Persisted checkpoint data.

java

public class CompletedCheckpoint implements Serializable {
    private final long checkpointId;
    private final Map<ActionStateKey, ActionState> taskStates;
    private final Map<Long, TaskStatistics> taskStatistics;
    private final long completedTimestamp;
}

public class ActionState implements Serializable {
    private final ActionStateKey key; // (pipelineId, actionId)
    private final Map<Integer, ActionSubtaskState> subtaskStates;
}

public class ActionSubtaskState implements Serializable {
    private final int subtaskIndex;
    private final byte[] state; // Serialized state
}

2.3 CheckpointStorage

Abstraction for checkpoint persistence.

java

public interface CheckpointStorage {
    /**
     * Store completed checkpoint
     */
    void storeCheckpoint(CompletedCheckpoint checkpoint) throws IOException;

    /**
     * Get latest checkpoint
     */
    Optional<CompletedCheckpoint> getLatestCheckpoint() throws IOException;

    /**
     * Get specific checkpoint by ID
     */
    Optional<CompletedCheckpoint> getCheckpoint(long checkpointId) throws IOException;

    /**
     * Delete old checkpoint
     */
    void deleteCheckpoint(long checkpointId) throws IOException;
}

Implementations:

LocalFileStorage: Local file system (testing)
HdfsStorage: Hadoop FileSystem-based backend; can work with HDFS/S3A/etc depending on Hadoop configuration

Note: S3 and OSS support are provided through Hadoop FileSystem configuration (e.g., fs.s3a.impl) rather than separate CheckpointStorage implementations.

3. Checkpoint Flow

3.1 Trigger Checkpoint

mermaid

sequenceDiagram
    participant Timer as Periodic Timer
    participant Coord as CheckpointCoordinator
    participant Plan as CheckpointPlan

    Timer->>Coord: Trigger (every 60s)
    Coord->>Coord: Generate checkpointId (123)

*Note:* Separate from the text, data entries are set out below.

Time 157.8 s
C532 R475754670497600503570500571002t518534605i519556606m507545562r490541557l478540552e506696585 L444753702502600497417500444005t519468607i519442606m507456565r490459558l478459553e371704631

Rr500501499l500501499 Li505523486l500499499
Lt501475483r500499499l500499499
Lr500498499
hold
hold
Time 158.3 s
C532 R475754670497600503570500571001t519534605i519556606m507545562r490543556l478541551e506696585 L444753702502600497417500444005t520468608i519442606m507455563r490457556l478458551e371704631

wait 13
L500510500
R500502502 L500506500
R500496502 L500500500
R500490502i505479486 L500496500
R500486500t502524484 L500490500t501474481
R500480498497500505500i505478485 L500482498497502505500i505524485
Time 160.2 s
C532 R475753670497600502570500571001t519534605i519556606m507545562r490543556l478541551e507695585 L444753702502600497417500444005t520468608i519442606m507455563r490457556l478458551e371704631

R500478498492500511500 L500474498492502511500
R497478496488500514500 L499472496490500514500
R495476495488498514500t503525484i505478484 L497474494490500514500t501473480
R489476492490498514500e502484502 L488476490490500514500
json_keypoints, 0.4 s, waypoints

    Coord->>Coord: Check conditions
    Note over Coord: • Min pause elapsed?
• Max concurrent not exceeded?
• Previous checkpoint complete?

    Coord->>Coord: Create PendingCheckpoint(123)
    Coord->>Plan: Get starting tasks

    loop For each starting task
        Coord->>Task: Send CheckpointBarrierTriggerOperation(123)
    end

    Coord->>Coord: Start timeout timer (10 minutes)

Trigger Conditions:

Checkpoint interval elapsed (e.g., 60 seconds)
Minimum pause between checkpoints elapsed (e.g., 10 seconds)
Number of concurrent checkpoints < max (e.g., 1)
No checkpoint in progress (for single concurrent)

3.2 Barrier Propagation

mermaid

sequenceDiagram
    participant Coord as Coordinator
    participant Source as SourceTask
    participant Transform as TransformTask
    participant Sink as SinkTask

    Coord->>Source: Trigger barrier(123)

    Source->>Source: Receive barrier
    Source->>Source: snapshotState() → splits, offsets
    Source->>Coord: ACK(state)
    Source->>Transform: Forward barrier(123)

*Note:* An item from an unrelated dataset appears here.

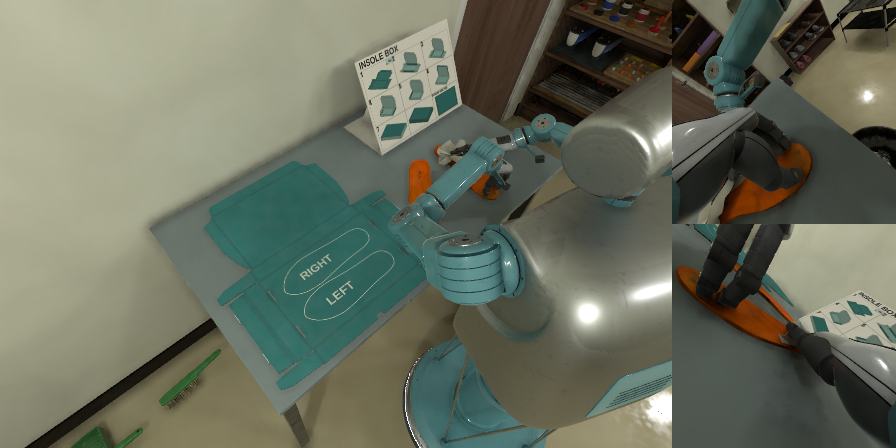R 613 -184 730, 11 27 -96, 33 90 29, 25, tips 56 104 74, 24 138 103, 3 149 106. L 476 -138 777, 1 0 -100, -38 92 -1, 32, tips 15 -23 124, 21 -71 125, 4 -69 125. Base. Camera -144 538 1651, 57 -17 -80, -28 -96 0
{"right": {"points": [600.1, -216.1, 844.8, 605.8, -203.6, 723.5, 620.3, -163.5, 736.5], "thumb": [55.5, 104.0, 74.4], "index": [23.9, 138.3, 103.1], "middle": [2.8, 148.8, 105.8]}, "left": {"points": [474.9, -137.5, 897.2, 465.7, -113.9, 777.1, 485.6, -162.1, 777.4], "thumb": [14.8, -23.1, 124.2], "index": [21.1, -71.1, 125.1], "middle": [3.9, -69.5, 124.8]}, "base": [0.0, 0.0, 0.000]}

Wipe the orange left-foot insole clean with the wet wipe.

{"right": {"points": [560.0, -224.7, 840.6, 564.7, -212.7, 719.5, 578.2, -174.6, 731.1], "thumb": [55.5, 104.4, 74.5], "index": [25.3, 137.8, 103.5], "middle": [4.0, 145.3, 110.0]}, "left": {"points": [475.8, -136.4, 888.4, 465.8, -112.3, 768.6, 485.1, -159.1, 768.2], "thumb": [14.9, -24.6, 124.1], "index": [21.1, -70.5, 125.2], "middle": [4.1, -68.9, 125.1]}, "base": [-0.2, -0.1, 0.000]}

    Transform->>Transform: Receive barrier
    Transform->>Transform: snapshotState() → transform state
    Transform->>Coord: ACK(state)
    Transform->>Sink: Forward barrier(123)

    Sink->>Sink: Receive barrier
    Sink->>Sink: prepareCommit(checkpointId) → commitInfo
    Sink->>Sink: snapshotState() → writer state
    Sink->>Coord: ACK(commitInfo + state)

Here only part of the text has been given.